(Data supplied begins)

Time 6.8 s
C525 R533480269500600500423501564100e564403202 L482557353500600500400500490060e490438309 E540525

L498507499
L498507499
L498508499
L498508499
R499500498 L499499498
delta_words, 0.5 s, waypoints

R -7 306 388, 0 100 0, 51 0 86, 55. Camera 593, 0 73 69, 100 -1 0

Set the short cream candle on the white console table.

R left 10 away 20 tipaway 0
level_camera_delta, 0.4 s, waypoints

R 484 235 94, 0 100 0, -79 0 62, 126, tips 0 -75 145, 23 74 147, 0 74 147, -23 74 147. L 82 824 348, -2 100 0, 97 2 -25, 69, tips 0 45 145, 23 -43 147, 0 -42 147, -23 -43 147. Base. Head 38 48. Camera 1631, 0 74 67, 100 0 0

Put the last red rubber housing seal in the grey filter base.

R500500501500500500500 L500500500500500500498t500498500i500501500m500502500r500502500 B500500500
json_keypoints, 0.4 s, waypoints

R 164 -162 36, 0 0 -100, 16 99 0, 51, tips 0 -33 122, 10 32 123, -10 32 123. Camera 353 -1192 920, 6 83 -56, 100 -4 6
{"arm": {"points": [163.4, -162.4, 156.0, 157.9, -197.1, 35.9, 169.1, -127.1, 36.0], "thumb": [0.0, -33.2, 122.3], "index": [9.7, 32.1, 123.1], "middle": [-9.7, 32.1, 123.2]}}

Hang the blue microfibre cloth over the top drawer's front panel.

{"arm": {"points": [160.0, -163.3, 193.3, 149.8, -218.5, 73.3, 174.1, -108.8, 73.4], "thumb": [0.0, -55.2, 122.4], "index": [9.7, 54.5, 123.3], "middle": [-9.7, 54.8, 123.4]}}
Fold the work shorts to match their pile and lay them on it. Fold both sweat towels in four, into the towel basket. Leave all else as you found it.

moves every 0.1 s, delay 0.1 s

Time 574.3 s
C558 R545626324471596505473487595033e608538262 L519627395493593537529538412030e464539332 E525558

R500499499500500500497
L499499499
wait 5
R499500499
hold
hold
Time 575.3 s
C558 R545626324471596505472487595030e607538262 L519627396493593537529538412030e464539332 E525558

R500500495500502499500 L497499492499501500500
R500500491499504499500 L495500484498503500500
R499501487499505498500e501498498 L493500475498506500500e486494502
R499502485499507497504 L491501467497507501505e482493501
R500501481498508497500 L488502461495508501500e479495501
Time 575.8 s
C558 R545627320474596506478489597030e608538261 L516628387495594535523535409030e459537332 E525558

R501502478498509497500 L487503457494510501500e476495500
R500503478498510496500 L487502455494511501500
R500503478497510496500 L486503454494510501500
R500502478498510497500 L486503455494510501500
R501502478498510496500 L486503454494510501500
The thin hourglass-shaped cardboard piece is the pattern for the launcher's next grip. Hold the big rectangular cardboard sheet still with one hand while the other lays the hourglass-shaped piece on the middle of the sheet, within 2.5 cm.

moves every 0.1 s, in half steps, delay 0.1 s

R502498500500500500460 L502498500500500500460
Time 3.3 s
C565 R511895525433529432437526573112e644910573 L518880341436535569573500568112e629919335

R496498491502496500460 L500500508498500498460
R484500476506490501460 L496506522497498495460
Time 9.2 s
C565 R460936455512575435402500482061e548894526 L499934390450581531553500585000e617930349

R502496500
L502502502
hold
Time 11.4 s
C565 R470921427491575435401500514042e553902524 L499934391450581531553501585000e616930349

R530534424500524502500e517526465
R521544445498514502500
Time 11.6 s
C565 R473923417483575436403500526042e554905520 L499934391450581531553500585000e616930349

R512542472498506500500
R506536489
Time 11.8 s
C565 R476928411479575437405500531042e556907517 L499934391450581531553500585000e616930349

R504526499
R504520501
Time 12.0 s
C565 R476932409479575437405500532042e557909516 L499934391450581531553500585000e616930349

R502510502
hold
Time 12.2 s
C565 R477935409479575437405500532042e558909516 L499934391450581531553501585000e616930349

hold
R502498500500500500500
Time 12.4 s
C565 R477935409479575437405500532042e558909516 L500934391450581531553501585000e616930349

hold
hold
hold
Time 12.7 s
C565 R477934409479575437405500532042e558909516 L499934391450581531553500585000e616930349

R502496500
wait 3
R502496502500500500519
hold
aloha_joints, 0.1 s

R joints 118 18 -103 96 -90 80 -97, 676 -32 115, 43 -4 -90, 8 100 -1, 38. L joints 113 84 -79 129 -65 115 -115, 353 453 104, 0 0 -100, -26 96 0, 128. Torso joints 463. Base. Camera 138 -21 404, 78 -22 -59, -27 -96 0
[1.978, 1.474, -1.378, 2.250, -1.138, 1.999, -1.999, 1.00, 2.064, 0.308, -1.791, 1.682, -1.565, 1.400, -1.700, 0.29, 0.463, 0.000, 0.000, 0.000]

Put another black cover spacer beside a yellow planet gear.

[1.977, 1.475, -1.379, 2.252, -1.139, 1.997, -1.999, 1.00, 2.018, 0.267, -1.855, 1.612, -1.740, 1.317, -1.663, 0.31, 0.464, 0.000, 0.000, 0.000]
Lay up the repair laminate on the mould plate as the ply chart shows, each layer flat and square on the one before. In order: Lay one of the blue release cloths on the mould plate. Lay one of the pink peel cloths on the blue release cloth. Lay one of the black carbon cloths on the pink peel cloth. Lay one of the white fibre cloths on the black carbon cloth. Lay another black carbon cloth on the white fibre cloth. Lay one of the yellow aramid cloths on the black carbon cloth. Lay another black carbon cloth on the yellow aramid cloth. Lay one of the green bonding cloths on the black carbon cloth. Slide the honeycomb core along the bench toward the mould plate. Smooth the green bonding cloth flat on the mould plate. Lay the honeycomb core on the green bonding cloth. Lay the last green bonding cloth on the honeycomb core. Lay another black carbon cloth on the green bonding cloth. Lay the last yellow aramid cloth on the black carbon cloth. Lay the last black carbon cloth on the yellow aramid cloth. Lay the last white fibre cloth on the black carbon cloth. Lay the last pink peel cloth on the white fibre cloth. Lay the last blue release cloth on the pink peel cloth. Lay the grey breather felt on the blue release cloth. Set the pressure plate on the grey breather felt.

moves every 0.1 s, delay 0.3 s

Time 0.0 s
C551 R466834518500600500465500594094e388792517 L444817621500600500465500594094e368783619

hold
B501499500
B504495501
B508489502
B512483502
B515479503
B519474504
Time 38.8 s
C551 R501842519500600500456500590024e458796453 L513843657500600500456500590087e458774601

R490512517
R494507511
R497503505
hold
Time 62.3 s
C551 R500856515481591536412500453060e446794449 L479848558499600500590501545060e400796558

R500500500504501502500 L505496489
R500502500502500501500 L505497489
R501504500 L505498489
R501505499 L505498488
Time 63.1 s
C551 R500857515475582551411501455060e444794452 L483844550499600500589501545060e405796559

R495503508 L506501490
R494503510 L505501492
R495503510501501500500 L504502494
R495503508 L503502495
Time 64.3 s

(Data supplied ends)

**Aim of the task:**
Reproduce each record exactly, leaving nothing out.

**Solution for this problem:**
Time 6.8 s
C525 R533480269500600500423501564100e564403202 L482557353500600500400500490060e490438309 E540525

L498507499
L498507499
L498508499
L498508499
R499500498 L499499498
delta_words, 0.5 s, waypoints

R -7 306 388, 0 100 0, 51 0 86, 55. Camera 593, 0 73 69, 100 -1 0

Set the short cream candle on the white console table.

R left 10 away 20 tipaway 0
level_camera_delta, 0.4 s, waypoints

R 484 235 94, 0 100 0, -79 0 62, 126, tips 0 -75 145, 23 74 147, 0 74 147, -23 74 147. L 82 824 348, -2 100 0, 97 2 -25, 69, tips 0 45 145, 23 -43 147, 0 -42 147, -23 -43 147. Base. Head 38 48. Camera 1631, 0 74 67, 100 0 0

Put the last red rubber housing seal in the grey filter base.

R500500501500500500500 L500500500500500500498t500498500i500501500m500502500r500502500 B500500500
json_keypoints, 0.4 s, waypoints

R 164 -162 36, 0 0 -100, 16 99 0, 51, tips 0 -33 122, 10 32 123, -10 32 123. Camera 353 -1192 920, 6 83 -56, 100 -4 6
{"arm": {"points": [163.4, -162.4, 156.0, 157.9, -197.1, 35.9, 169.1, -127.1, 36.0], "thumb": [0.0, -33.2, 122.3], "index": [9.7, 32.1, 123.1], "middle": [-9.7, 32.1, 123.2]}}

Hang the blue microfibre cloth over the top drawer's front panel.

{"arm": {"points": [160.0, -163.3, 193.3, 149.8, -218.5, 73.3, 174.1, -108.8, 73.4], "thumb": [0.0, -55.2, 122.4], "index": [9.7, 54.5, 123.3], "middle": [-9.7, 54.8, 123.4]}}
Fold the work shorts to match their pile and lay them on it. Fold both sweat towels in four, into the towel basket. Leave all else as you found it.

moves every 0.1 s, delay 0.1 s

Time 574.3 s
C558 R545626324471596505473487595033e608538262 L519627395493593537529538412030e464539332 E525558

R500499499500500500497
L499499499
wait 5
R499500499
hold
hold
Time 575.3 s
C558 R545626324471596505472487595030e607538262 L519627396493593537529538412030e464539332 E525558

R500500495500502499500 L497499492499501500500
R500500491499504499500 L495500484498503500500
R499501487499505498500e501498498 L493500475498506500500e486494502
R499502485499507497504 L491501467497507501505e482493501
R500501481498508497500 L488502461495508501500e479495501
Time 575.8 s
C558 R545627320474596506478489597030e608538261 L516628387495594535523535409030e459537332 E525558

R501502478498509497500 L487503457494510501500e476495500
R500503478498510496500 L487502455494511501500
R500503478497510496500 L486503454494510501500
R500502478498510497500 L486503455494510501500
R501502478498510496500 L486503454494510501500
The thin hourglass-shaped cardboard piece is the pattern for the launcher's next grip. Hold the big rectangular cardboard sheet still with one hand while the other lays the hourglass-shaped piece on the middle of the sheet, within 2.5 cm.

moves every 0.1 s, in half steps, delay 0.1 s

R502498500500500500460 L502498500500500500460
Time 3.3 s
C565 R511895525433529432437526573112e644910573 L518880341436535569573500568112e629919335

R496498491502496500460 L500500508498500498460
R484500476506490501460 L496506522497498495460
Time 9.2 s
C565 R460936455512575435402500482061e548894526 L499934390450581531553500585000e617930349

R502496500
L502502502
hold
Time 11.4 s
C565 R470921427491575435401500514042e553902524 L499934391450581531553501585000e616930349

R530534424500524502500e517526465
R521544445498514502500
Time 11.6 s
C565 R473923417483575436403500526042e554905520 L499934391450581531553500585000e616930349

R512542472498506500500
R506536489
Time 11.8 s
C565 R476928411479575437405500531042e556907517 L499934391450581531553500585000e616930349

R504526499
R504520501
Time 12.0 s
C565 R476932409479575437405500532042e557909516 L499934391450581531553500585000e616930349

R502510502
hold
Time 12.2 s
C565 R477935409479575437405500532042e558909516 L499934391450581531553501585000e616930349

hold
R502498500500500500500
Time 12.4 s
C565 R477935409479575437405500532042e558909516 L500934391450581531553501585000e616930349

hold
hold
hold
Time 12.7 s
C565 R477934409479575437405500532042e558909516 L499934391450581531553500585000e616930349

R502496500
wait 3
R502496502500500500519
hold
aloha_joints, 0.1 s

R joints 118 18 -103 96 -90 80 -97, 676 -32 115, 43 -4 -90, 8 100 -1, 38. L joints 113 84 -79 129 -65 115 -115, 353 453 104, 0 0 -100, -26 96 0, 128. Torso joints 463. Base. Camera 138 -21 404, 78 -22 -59, -27 -96 0
[1.978, 1.474, -1.378, 2.250, -1.138, 1.999, -1.999, 1.00, 2.064, 0.308, -1.791, 1.682, -1.565, 1.400, -1.700, 0.29, 0.463, 0.000, 0.000, 0.000]

Put another black cover spacer beside a yellow planet gear.

[1.977, 1.475, -1.379, 2.252, -1.139, 1.997, -1.999, 1.00, 2.018, 0.267, -1.855, 1.612, -1.740, 1.317, -1.663, 0.31, 0.464, 0.000, 0.000, 0.000]
Lay up the repair laminate on the mould plate as the ply chart shows, each layer flat and square on the one before. In order: Lay one of the blue release cloths on the mould plate. Lay one of the pink peel cloths on the blue release cloth. Lay one of the black carbon cloths on the pink peel cloth. Lay one of the white fibre cloths on the black carbon cloth. Lay another black carbon cloth on the white fibre cloth. Lay one of the yellow aramid cloths on the black carbon cloth. Lay another black carbon cloth on the yellow aramid cloth. Lay one of the green bonding cloths on the black carbon cloth. Slide the honeycomb core along the bench toward the mould plate. Smooth the green bonding cloth flat on the mould plate. Lay the honeycomb core on the green bonding cloth. Lay the last green bonding cloth on the honeycomb core. Lay another black carbon cloth on the green bonding cloth. Lay the last yellow aramid cloth on the black carbon cloth. Lay the last black carbon cloth on the yellow aramid cloth. Lay the last white fibre cloth on the black carbon cloth. Lay the last pink peel cloth on the white fibre cloth. Lay the last blue release cloth on the pink peel cloth. Lay the grey breather felt on the blue release cloth. Set the pressure plate on the grey breather felt.

moves every 0.1 s, delay 0.3 s

Time 0.0 s
C551 R466834518500600500465500594094e388792517 L444817621500600500465500594094e368783619

hold
B501499500
B504495501
B508489502
B512483502
B515479503
B519474504
Time 38.8 s
C551 R501842519500600500456500590024e458796453 L513843657500600500456500590087e458774601

R490512517
R494507511
R497503505
hold
Time 62.3 s
C551 R500856515481591536412500453060e446794449 L479848558499600500590501545060e400796558

R500500500504501502500 L505496489
R500502500502500501500 L505497489
R501504500 L505498489
R501505499 L505498488
Time 63.1 s
C551 R500857515475582551411501455060e444794452 L483844550499600500589501545060e405796559

R495503508 L506501490
R494503510 L505501492
R495503510501501500500 L504502494
R495503508 L503502495
Time 64.3 s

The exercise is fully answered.